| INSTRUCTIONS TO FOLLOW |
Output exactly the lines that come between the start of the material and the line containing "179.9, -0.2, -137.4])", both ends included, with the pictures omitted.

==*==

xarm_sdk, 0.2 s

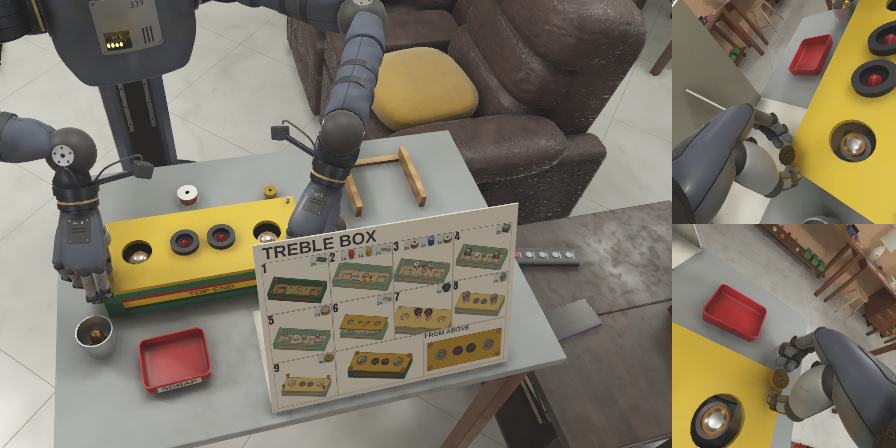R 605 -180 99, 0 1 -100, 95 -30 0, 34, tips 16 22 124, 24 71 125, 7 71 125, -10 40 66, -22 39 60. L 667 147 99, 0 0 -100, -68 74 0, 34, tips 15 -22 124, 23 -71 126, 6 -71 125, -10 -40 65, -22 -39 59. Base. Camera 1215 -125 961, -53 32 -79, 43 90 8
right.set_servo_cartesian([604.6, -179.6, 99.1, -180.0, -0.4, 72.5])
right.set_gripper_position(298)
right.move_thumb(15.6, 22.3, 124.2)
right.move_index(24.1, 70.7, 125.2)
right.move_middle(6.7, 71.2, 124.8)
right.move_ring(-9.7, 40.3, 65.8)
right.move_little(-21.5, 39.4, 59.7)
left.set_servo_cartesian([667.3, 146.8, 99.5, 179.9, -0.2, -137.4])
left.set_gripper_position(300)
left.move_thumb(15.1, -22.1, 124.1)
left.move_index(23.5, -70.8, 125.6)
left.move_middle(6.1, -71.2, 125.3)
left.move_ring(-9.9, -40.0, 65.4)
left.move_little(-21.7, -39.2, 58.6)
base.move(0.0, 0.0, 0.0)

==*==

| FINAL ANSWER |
xarm_sdk, 0.2 s

R 605 -180 99, 0 1 -100, 95 -30 0, 34, tips 16 22 124, 24 71 125, 7 71 125, -10 40 66, -22 39 60. L 667 147 99, 0 0 -100, -68 74 0, 34, tips 15 -22 124, 23 -71 126, 6 -71 125, -10 -40 65, -22 -39 59. Base. Camera 1215 -125 961, -53 32 -79, 43 90 8
right.set_servo_cartesian([604.6, -179.6, 99.1, -180.0, -0.4, 72.5])
right.set_gripper_position(298)
right.move_thumb(15.6, 22.3, 124.2)
right.move_index(24.1, 70.7, 125.2)
right.move_middle(6.7, 71.2, 124.8)
right.move_ring(-9.7, 40.3, 65.8)
right.move_little(-21.5, 39.4, 59.7)
left.set_servo_cartesian([667.3, 146.8, 99.5, 179.9, -0.2, -137.4])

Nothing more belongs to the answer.